Your Living Room Could Help Save The Music Industry

Your Living Room Could Help Save The Music Industry

Shannon Curtis was playing a gig at “one of those foothill towns” in northern California, when she looked around and realized she wouldn’t be turning a profit that night.

“The guests had missing teeth. It was a down and out audience,” she told HuffPost in a phone interview.

Not exactly the dream scenario for a musician who makes her living playing for donations in homes around the country, as Curtis does.

A sign pointing to one of the residences that hosted Curtis last summer, in Montana.

The LA artist, whose gauzy ditties have scored The Hills and ABC’s Pretty Little Liars, is a new evangelist for an age-old tradition: house concerts. Last month, Curtis' how-to e-book -- typical for the genre, the title’s a mouthful: “No Booker, No Bouncer, No Bartender: How I Made $25K On A 2-Month House Concert Tour (And How You Can Too)” -- debuted at number two on Amazon’s music business best seller list, behind a tough number one to beat: David Byrne’s “How Music Works.”

The practice may be “as old as the cavemen,” but the appeal of playing inside someone’s home is novel, Curtis says. “It’s totally antithetical to what we normally get fed in terms of music and entertainment. It’s all top down in pop culture.”

The stage for one of Curtis' house concerts in Lake Forest Park, WA, featured a backdrop -- the hummingbird image off Curtis' album Cinemacope -- hand sewn by the evening's host.

For the past two years, the 39-year-old singer songwriter has supported herself through house concert tours. They last only a handful of weeks in the summer (“people are just more social” in warm months, she says), and require nothing more on her end than her Volkswagen Jetta and a keyboard. She's played from New York to Houston to Seattle, and throughout the midwest. The venues are supplied by volunteers who sometimes host in their homes or yards, or even in theaters rented out for the pleasure of putting on a show oneself.

A full house at one of Curtis' house concerts, in Houston, Texas.

Unlike Radiohead and Beyonce -- the best known entertainers who’ve skipped the middleman, prompting eulogies for the recording industry -- Curtis is what she calls a “normal” act. She touts the house concert model for her peers, those without the backing of a major label, who still want to make a living off their art. Her 2013 tour drew from her album Cinemascope and she's planning to do the same this year for a new record, Metaforma. The tours themselves double as ad campaigns, as Curtis and fans post photos hashtagged with the album names.

Curtis plays at a fan-hosted beach concert on the Puget Sound.

Curtis says her profits have magnified since the days she played at clubs, where profits are split with the venue, booking agents and promoters. Last summer, her average take over the course of 50 house concerts was $500 per night, she says. One particularly flush night turned out $1220, a new high. She compares that to playing in a club in a new town, the type of gig where "if I walked away with a hundred bucks I’d be stoked." A donation-based model also means a single particularly moved guest might leave a whopping hundred dollar bill -- as someone did at one of her first shows.

Cowboy hats and a mountain view at one of Curtis' concerts in Trego, Mt.

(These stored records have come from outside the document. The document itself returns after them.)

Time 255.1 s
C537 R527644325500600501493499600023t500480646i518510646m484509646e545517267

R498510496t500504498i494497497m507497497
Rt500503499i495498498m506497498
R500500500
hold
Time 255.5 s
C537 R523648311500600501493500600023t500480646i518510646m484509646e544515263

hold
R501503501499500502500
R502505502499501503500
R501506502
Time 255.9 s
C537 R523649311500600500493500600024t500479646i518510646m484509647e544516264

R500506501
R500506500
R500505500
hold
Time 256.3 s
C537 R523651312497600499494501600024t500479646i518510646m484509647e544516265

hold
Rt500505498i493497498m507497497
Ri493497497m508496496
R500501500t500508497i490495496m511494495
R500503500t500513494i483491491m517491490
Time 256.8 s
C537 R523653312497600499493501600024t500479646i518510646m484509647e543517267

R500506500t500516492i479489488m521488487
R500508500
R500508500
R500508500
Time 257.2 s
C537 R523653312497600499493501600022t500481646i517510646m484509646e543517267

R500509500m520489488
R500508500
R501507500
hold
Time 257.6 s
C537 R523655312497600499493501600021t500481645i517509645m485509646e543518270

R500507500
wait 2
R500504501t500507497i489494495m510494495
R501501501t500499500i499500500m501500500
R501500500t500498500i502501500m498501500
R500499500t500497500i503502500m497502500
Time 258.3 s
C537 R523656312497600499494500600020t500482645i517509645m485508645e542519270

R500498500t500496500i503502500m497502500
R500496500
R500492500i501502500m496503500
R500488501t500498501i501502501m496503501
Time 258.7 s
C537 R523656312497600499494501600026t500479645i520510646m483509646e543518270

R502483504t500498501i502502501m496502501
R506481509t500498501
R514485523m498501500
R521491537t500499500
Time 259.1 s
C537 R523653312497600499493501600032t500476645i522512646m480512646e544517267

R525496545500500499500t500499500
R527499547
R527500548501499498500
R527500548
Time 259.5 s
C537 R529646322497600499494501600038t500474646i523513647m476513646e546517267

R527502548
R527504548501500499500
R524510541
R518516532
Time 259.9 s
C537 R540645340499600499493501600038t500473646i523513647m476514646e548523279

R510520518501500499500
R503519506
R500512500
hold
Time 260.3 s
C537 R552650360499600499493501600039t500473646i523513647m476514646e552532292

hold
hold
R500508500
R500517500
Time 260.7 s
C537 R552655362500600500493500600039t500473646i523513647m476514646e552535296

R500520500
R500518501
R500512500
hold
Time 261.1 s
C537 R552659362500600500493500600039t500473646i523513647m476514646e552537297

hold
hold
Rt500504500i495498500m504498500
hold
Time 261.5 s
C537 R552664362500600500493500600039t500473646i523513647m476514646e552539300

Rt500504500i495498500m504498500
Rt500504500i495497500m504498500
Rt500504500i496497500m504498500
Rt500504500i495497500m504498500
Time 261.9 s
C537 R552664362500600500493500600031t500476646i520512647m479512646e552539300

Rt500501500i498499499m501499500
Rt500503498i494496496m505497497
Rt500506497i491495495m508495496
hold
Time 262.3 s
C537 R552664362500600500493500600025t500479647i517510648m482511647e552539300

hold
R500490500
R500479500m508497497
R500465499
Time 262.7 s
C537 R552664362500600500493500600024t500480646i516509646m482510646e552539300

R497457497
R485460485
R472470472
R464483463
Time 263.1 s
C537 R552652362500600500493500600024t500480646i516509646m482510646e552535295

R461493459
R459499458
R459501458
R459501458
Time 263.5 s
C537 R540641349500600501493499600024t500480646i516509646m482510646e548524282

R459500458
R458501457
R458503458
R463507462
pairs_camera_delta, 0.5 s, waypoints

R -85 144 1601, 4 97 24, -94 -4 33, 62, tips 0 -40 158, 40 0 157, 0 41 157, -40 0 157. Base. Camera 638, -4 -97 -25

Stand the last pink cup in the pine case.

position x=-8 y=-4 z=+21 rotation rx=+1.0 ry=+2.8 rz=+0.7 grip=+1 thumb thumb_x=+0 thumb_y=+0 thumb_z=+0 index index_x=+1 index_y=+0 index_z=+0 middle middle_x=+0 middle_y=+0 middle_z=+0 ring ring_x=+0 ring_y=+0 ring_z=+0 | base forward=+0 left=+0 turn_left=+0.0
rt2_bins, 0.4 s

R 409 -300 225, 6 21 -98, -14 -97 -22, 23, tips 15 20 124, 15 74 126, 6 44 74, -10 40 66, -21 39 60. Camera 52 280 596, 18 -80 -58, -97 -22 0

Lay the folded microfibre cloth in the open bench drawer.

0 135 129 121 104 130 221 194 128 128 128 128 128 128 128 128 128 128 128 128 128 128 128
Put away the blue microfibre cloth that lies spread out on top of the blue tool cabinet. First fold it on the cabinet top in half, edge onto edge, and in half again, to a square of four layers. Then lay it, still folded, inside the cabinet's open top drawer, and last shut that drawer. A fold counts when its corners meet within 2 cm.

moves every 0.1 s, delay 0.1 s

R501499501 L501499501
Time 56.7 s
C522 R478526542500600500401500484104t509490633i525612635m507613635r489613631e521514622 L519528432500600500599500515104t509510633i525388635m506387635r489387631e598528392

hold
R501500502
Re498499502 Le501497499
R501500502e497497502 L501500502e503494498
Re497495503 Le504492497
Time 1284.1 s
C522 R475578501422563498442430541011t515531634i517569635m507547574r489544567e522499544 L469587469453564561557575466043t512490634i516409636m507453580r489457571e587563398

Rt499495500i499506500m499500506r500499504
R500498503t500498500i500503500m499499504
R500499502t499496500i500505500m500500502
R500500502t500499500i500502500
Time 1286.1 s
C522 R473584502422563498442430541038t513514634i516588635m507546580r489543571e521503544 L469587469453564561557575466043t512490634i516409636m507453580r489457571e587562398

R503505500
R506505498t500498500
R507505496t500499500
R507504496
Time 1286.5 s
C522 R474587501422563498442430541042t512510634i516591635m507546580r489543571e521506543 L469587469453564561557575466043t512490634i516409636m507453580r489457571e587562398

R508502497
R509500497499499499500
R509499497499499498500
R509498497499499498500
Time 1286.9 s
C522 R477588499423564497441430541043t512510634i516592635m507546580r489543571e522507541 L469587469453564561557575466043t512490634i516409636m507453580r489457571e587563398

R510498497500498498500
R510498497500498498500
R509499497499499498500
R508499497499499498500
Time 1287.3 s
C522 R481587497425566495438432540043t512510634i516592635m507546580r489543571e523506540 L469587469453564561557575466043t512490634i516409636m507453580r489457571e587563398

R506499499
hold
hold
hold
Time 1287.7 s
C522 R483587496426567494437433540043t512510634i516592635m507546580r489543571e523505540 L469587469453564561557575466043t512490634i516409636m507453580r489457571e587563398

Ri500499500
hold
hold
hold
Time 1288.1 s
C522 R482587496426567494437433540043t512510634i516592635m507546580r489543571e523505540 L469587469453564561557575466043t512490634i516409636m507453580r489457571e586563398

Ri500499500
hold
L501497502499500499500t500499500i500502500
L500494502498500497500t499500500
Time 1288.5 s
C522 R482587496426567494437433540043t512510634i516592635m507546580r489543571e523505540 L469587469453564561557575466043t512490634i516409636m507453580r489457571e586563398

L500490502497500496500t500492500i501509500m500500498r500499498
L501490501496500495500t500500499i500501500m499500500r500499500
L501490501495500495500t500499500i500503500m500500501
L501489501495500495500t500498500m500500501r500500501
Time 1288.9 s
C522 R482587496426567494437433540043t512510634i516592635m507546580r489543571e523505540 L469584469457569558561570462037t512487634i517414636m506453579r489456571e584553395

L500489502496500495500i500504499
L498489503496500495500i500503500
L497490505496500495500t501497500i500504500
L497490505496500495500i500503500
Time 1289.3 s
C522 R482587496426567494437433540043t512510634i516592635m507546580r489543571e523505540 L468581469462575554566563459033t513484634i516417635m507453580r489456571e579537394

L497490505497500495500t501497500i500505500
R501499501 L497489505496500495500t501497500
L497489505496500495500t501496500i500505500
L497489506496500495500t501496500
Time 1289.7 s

But the advantages she says she's most struck by aren't monetary. She's found that fans whose interest blooms in an intimate space tend to "stick" more than those converted by traditional tours. And the absence of blinding lights and a raised stage can be a boon, artistically speaking. In a living room or yard, “there’s nothing to hide behind," she points out. What she calls "connectivity" thrives.

The overhead view at one of Curtis' tour stops in South Amboy, NJ.

From that modest northern California crowd, for instance, Curtis earned only $85, "just enough to cover our gas and food expenses for the day." But the show was worth it to her.

“By the time I was playing my second song, I could see people in the audience crying. If I’d said, ‘This show costs $10,’ they wouldn’t have come.”